Le système des règles mobiles, qui avait fonctionné heureusement lorsqu’il ne s’était agi que d’une correspondance entre deux points, rencontra des difficultés insurmontables quand on voulut multiplier les stations. On renonça donc à cette combinaison pour essayer l’électricité. Dans ses travaux de physique, l’abbé Chappe s’était surtout occupé d’électricité, et cet agent semblait si bien satisfaire à toutes les conditions du problème télégraphique, que des essais de cette nature étaient pour ainsi dire dictés d’avance. Son cabinet de physique permit d’entreprendre les expériences ; mais les frais qu’elles occasionnaient ne tardèrent pas à s’élever si haut, qu’il fallut vendre tous les instrumens. D’ailleurs, ces essais n’amenaient aucun résultat satisfaisant. On en vint alors à se servir d’un corps opaque, isolé dans l’atmosphère, et qui, par son apparition et sa disparition, indiquait l’instant précis de marquer le chiffre désigné par deux pendules placées aux deux stations et parfaitement concordantes entre elles. On put ainsi correspondre régulièrement et avec une grande promptitude à trois lieues de distance. Ces résultats furent parfaitement constatés par des expériences spéciales dont le procès-verbal existe encore, et qui furent exécutées en présence des officiers municipaux et des notables du pays, au château de Brûlon.

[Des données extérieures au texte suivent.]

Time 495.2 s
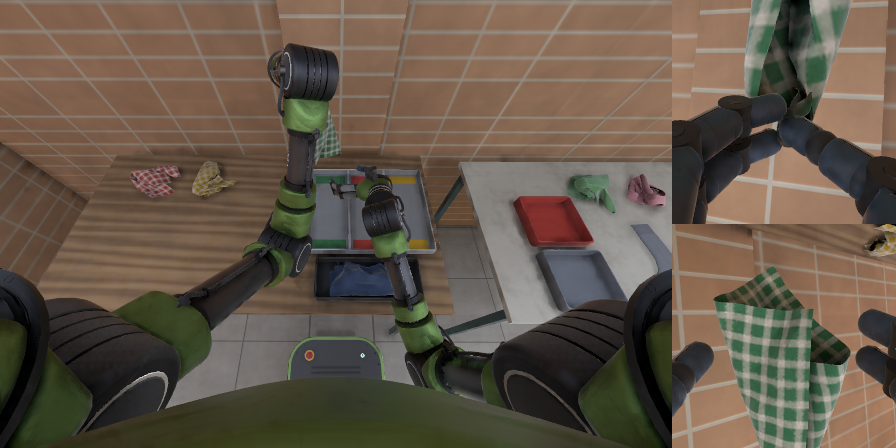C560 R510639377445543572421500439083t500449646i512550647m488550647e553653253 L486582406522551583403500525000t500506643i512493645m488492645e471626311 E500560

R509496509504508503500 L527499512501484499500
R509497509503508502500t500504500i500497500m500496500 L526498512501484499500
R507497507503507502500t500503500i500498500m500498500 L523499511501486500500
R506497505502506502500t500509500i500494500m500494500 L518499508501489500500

Muni de ces procès-verbaux, l’abbé Chappe vint à Paris vers la fin de 1791, et, après bien des démarches, il obtint la permission d’élever un de ses télégraphes sur le petit pavillon de gauche de la barrière de l’Etoile. Deux de ses frères le secondaient dans ses expériences, qui donnèrent les meilleurs résultats mais une nuit plusieurs hommes masqués envahirent le pavillon et enlevèrent le télégraphe. Cette mystérieuse disparition de leur machine, qui n’a jamais été bien expliquée, découragea les inventeurs et refroidit leur zèle. Ils auraient probablement renoncé pour jamais à l’entreprise sans un événement qui vint leur rendre quelque espoir. L’aîné des frères Chappe fut nommé, par le département de la Sarthe, membre de l’assemblée législative. Comptant dès-lors sur le crédit du nouveau député, l’abbé Chappe retourna à Paris et obtint l’autorisation d’établir un autre télégraphe dans le beau parc que Lepelletier de Saint-Fargeau possédait à Ménilmontant. Ce nouveau télégraphe consistait en une sorte de grand tableau de forme rectangulaire, qui présentait plusieurs surfaces de couleurs différentes, et dont l’axe pivotait de telle sorte que ces surfaces paraissaient et disparaissaient à volonté. Ce n’était pas encore là, comme on le voit, le télégraphe actuel ; c’est néanmoins la disposition qui a servi de modèle au télégraphe aérien aujourd’hui en usage chez les Anglais.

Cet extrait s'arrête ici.